Des petits changements pour moins de sucre

Réduire sa consommation de sucre permet d’avoir plus d’énergie, de mieux gérer son poids et de diminuer le risque de maladies, telles que le diabète. Évitez les sucres ajoutés en privilégiant les collations saines, en cuisinant vous-même et en vérifiant dans la liste des ingrédients qu’il n’y a pas de sucres cachés.

Avoir conscience de sa consommation de sucre

Faites attention à votre consommation de sucre : prévoyez à l’avance vos repas et optez pour des alternatives saines. 

Bewust omgaan met suikers
  1. Commencez par établir un menu pour la semaine
    Une bonne préparation, c’est déjà la moitié du travail accompli. En déterminant à l’avance ce que vous mangerez, vous pouvez réfléchir à des options saines et sans sucres ajoutés. Ainsi, votre semaine est bien plus facile à gérer et vous évitez de succomber à la tentation de grignoter des aliments peu sains. Regroupez vos courses de produits frais et sains et faites-les à un moment où vous n’avez pas faim.
  2. Cuisinez vous-même
    En cuisinant vous-même, vous choisissez vos ingrédients et évitez plus facilement les sucres. Dans les sauces ou les smoothies, par exemple, vous pouvez remplacer le sucre par d’autres arômes naturels. Vous gardez ainsi le contrôle sur ce que vous mangez et évitez les sucres cachés.
  3. Mangez à l’extérieur en toute sérénité
    Il est tout à fait possible de manger moins de sucre au restaurant, même si cela semble parfois difficile. Par exemple, choisissez des plats sans sauces sucrées, demandez à ce qu’elle soit servie à part ou remplacez les accompagnements, tels que les frites, par une salade. Pour les boissons, optez pour de l’eau, du thé ou un substitut non sucré. Si vous êtes invité, prévenez vos hôtes à l’avance que vous essayez de réduire votre consommation de sucre afin qu’ils puissent prendre cela en compte.
  4. Commencez petit à petit
    Pour commencer, concentrez-vous sur deux changements. S’ils sont faciles à mettre en place, ajoutez-en progressivement d’autres. En procédant à trop de modifications à la fois, vous risquez davantage de baisser les bras. Par exemple : si vous mettez du sucre dans votre café ou votre thé, essayez de réduire la dose jusqu’à ce que vous le buviez sans sucre.
  5. Mangez plus de fibres
    Manger des fibres vous permet de ressentir une sensation de satiété plus longtemps, ce qui vous incite moins à vous tourner vers le sucre. Ajoutez plus de légumes, de fruits et de produits à base de céréales complètes à vos repas. Cela vous permet non seulement de vous sentir rassasié, mais aussi de favoriser votre digestion et votre bien-être en général. Un moyen simple de consommer davantage de fibres !
  6. Dormez suffisamment
    Adoptez de bonnes habitudes de sommeil, même si cela n’est pas toujours facile.

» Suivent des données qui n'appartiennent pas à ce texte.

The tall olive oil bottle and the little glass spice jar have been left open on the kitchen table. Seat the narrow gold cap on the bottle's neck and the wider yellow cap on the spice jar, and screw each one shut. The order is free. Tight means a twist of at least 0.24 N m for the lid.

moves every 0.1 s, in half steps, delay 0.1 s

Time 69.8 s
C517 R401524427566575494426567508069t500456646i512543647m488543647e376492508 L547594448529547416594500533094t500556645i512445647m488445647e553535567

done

Un mauvais sommeil a des répercussions sur la santé, comme une baisse de la concentration, un système immunitaire plus faible et un risque accru de surpoids. Par ailleurs, le manque de sommeil vous rend plus sensible aux aliments sucrés et gras. Un bon sommeil est donc primordial !
  7. Ne mangez pas pour vous distraire
    Lorsque l’on est stressé ou fatigué, il est plus difficile de résister à la tentation. Vous avez envie de sucré ? Essayez de vous changer les idées ! Arrêtez ce que vous êtes en train de faire et allez vous promener ou discutez avec un ami ou un collègue, par exemple. Vous éviterez ainsi les envies inconscientes (de sucre).
  8. Des collations saines
    De nombreuses collations vendues dans les supermarchés paraissent saines, mais elles contiennent souvent des sucres cachés, du sel ou des matières grasses. Vérifiez bien les ingrédients ! Quelques idées saines :
    ✔️ Un fruit frais (pomme, kiwi, mandarine) ;
    ✔️ Des légumes à grignoter (concombre, tomates cerises, radis) ;
    ✔️ Des fruits à coque non salés (noix, noix de cajou) ;
    ✔️ Un yaourt allégé en sucres avec du muesli ou des noix.
    Évitez les collations toutes prêtes, comme les yaourts sucrés ou les barres chocolatées.

Essayez de penser en termes de morceaux de sucre : une canette de Coca de 330 ml représente environ 35 g de sucre. Cela peut sembler peu, mais si vous convertissez ce chiffre, vous verrez la différence. 1 morceau de sucre représente 4 g de sucre : une canette de Coca contient donc 9 morceaux de sucre ! Vous aurez ainsi une meilleure idée de la quantité de sucre que vous ingérez réellement.